Commonwealth v. Jones

Smith, J.

On December 5, 2005, a three-count complaint issued from the Brockton Division of the District Court Department charging the defendant with (1) carrying a firearm without a license (G. L. c. 269, § 10); (2) assault and battery (G. L. c. 265, § 13A), and (3) possession of a class B substance (cocaine) (G. L. c. 94C, § 34). A District Court jury returned guilty verdicts on all three offenses. The defendant filed a timely appeal.

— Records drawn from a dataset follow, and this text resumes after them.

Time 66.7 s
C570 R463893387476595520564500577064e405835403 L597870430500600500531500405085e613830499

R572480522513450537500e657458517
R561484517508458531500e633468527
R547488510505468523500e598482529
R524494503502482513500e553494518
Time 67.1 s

On January 14, 2008, this court stayed the appellate process in order to permit the defendant to file a motion for a new trial and a request for an evidentiary hearing on the motion. The motion was filed, and, after a nonevidentiary hearing, the motion judge, who was also the trial judge, denied the motion. A motion for reconsideration was also denied. The defendant has appealed from both the denial of his motion for a new trial and the denial of his motion for reconsideration. Those appeals were consolidated with the defendant’s direct appeal.

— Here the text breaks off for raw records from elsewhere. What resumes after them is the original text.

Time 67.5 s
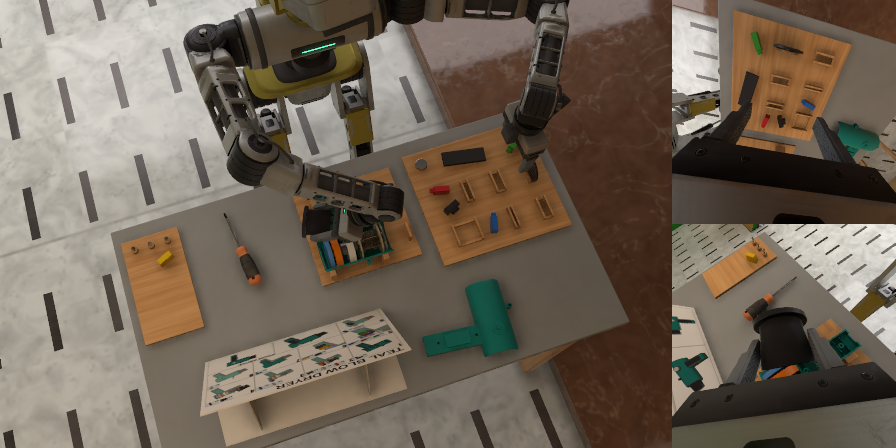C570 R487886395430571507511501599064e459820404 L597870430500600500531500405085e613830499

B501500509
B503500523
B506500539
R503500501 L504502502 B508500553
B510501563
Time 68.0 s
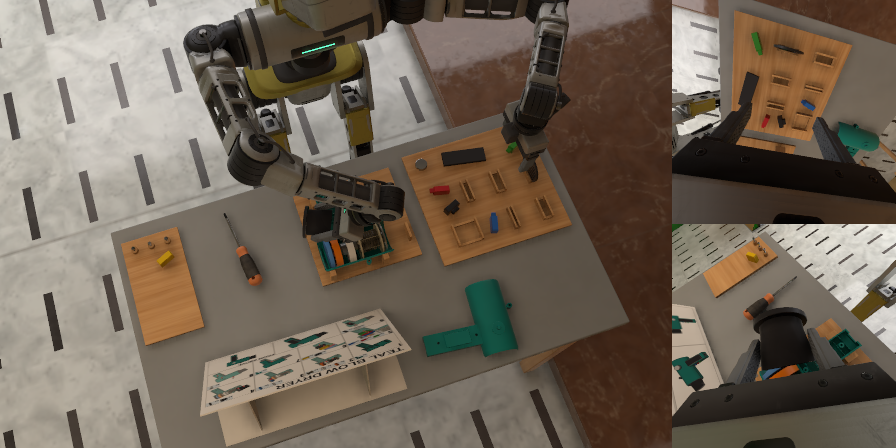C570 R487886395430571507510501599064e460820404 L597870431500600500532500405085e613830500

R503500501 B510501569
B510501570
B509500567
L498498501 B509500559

On appeal, the defendant claims that the judge committed reversible error in denying his motion for a new trial and his motion for reconsideration. The defendant also claims that the evidence was insufficient to sustain his convictions of assault and battery and possession of a firearm. Finally, the defendant contends that his right of confrontation was violated by the introduction of ballistics and drug certificates without the supporting testimony of the individuals who performed the tests.

Trial evidence. The Commonwealth presented the following evidence at trial. On December 4, 2005, at about 2:30 a.m., Brockton police Officers Frank Vardaro and Eric Burke were on patrol in a marked police cruiser. As they approached the intersection of Cherry and Richmond Streets, they saw two people in the middle of Richmond Street. A female was lying on her *55back with her legs up in the air and her arm (or arms) out in front of her in a defensive position, and a male, later identified as the defendant, was standing over her. The officers drove to the scene and parked ten feet from the individuals. They then noticed another male walking away from the scene.

As Officer Vardaro was getting out of the cruiser, the woman, later identified as the defendant’s girlfriend, ran toward him. She was bleeding from her left eye socket, crying and screaming, “Oh my God, help me, please help me, oh my God.” The officers placed her in the cruiser and turned their attention to the defendant.

There were two vans parked at the scene on the opposite sides of the street. One was a blue Ventura; the other was a gray Ventura with all of its doors open. The defendant walked toward the gray Ventura, then walked away from the vehicle, and walked across the road and went behind the blue Ventura. Burke told the defendant to come out from behind the vehicle. The defendant told the officer that the “bitch” was cheating on him with the man whom the officers had observed walking away from the scene. Officer Vardaro told the defendant that it did not give him the right to hit her. The defendant did not respond. The girlfriend then screamed that the defendant was her boyfriend, and “those guys were trying [to] rape me.” The defendant responded, “yeah, she was being raped by the guy walking away, aren’t you going to do anything?”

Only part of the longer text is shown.